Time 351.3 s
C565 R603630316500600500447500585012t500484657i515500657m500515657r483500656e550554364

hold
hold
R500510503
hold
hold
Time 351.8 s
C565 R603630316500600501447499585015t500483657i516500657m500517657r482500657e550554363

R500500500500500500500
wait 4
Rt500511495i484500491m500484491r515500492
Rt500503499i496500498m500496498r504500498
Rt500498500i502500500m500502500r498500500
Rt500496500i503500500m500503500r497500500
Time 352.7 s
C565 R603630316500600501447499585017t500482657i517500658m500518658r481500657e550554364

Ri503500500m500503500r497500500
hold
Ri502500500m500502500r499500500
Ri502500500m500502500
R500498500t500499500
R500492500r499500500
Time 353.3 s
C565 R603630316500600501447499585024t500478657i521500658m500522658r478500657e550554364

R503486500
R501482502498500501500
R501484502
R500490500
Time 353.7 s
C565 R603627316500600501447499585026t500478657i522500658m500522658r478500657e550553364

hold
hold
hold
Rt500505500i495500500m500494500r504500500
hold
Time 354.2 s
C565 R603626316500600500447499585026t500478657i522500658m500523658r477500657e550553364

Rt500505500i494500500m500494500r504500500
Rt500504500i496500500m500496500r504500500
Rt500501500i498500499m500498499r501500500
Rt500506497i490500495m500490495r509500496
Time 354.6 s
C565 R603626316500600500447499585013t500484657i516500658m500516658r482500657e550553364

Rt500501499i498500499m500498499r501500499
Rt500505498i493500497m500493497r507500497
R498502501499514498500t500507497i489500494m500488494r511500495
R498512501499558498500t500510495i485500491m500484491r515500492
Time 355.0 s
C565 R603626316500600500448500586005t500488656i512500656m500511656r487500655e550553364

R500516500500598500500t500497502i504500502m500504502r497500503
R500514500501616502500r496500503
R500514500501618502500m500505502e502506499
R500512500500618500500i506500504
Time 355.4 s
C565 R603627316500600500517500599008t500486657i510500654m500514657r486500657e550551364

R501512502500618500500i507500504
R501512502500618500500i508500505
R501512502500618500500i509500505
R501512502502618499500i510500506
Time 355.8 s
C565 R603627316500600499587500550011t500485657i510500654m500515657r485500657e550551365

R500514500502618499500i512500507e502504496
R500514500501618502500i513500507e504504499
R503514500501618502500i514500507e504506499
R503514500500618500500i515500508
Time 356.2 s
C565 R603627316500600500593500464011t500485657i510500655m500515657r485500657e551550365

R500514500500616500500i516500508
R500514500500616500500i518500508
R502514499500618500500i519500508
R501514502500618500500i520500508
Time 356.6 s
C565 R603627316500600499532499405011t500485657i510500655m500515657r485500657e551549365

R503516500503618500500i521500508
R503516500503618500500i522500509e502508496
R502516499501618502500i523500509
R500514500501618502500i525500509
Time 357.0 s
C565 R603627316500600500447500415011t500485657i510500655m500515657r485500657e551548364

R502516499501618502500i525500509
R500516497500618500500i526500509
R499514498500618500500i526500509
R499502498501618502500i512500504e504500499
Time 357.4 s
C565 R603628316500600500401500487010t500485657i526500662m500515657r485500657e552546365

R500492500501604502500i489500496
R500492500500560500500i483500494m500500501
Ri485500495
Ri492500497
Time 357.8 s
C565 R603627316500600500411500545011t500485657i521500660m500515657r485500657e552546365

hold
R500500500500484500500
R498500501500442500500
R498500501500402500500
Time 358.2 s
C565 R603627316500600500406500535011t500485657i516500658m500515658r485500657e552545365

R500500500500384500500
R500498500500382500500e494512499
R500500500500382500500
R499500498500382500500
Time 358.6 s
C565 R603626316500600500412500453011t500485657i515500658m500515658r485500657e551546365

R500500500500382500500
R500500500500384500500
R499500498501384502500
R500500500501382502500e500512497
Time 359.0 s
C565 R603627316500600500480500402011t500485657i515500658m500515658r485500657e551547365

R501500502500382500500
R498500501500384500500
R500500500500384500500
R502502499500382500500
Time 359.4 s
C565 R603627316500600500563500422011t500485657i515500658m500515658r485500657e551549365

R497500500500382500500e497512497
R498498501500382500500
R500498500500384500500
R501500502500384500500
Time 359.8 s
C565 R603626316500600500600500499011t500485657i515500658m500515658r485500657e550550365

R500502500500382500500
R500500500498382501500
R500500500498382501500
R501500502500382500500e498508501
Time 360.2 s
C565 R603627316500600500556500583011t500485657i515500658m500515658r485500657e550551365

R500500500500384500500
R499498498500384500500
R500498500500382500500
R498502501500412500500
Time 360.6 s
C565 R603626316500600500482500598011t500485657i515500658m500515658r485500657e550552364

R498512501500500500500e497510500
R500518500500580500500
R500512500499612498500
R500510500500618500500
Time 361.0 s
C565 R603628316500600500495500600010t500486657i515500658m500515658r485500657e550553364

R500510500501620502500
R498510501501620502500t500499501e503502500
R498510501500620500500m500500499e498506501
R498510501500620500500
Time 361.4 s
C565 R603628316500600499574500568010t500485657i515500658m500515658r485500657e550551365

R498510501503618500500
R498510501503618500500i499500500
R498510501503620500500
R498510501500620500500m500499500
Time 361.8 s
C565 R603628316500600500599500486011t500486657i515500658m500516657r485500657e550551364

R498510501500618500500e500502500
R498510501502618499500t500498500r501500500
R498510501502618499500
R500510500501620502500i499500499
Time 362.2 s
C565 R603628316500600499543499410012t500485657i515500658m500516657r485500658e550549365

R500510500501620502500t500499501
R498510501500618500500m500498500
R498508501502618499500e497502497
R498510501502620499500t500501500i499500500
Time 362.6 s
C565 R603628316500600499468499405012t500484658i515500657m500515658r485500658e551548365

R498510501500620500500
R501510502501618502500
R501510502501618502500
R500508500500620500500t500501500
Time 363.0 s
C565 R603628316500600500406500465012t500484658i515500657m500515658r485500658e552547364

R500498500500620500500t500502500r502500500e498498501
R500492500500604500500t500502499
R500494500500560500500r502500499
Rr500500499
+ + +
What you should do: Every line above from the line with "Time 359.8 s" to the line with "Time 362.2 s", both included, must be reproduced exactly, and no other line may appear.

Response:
Time 359.8 s
C565 R603626316500600500600500499011t500485657i515500658m500515658r485500657e550550365

R500502500500382500500
R500500500498382501500
R500500500498382501500
R501500502500382500500e498508501
Time 360.2 s
C565 R603627316500600500556500583011t500485657i515500658m500515658r485500657e550551365

R500500500500384500500
R499498498500384500500
R500498500500382500500
R498502501500412500500
Time 360.6 s
C565 R603626316500600500482500598011t500485657i515500658m500515658r485500657e550552364

R498512501500500500500e497510500
R500518500500580500500
R500512500499612498500
R500510500500618500500
Time 361.0 s
C565 R603628316500600500495500600010t500486657i515500658m500515658r485500657e550553364

R500510500501620502500
R498510501501620502500t500499501e503502500
R498510501500620500500m500500499e498506501
R498510501500620500500
Time 361.4 s
C565 R603628316500600499574500568010t500485657i515500658m500515658r485500657e550551365

R498510501503618500500
R498510501503618500500i499500500
R498510501503620500500
R498510501500620500500m500499500
Time 361.8 s
C565 R603628316500600500599500486011t500486657i515500658m500516657r485500657e550551364

R498510501500618500500e500502500
R498510501502618499500t500498500r501500500
R498510501502618499500
R500510500501620502500i499500499
Time 362.2 s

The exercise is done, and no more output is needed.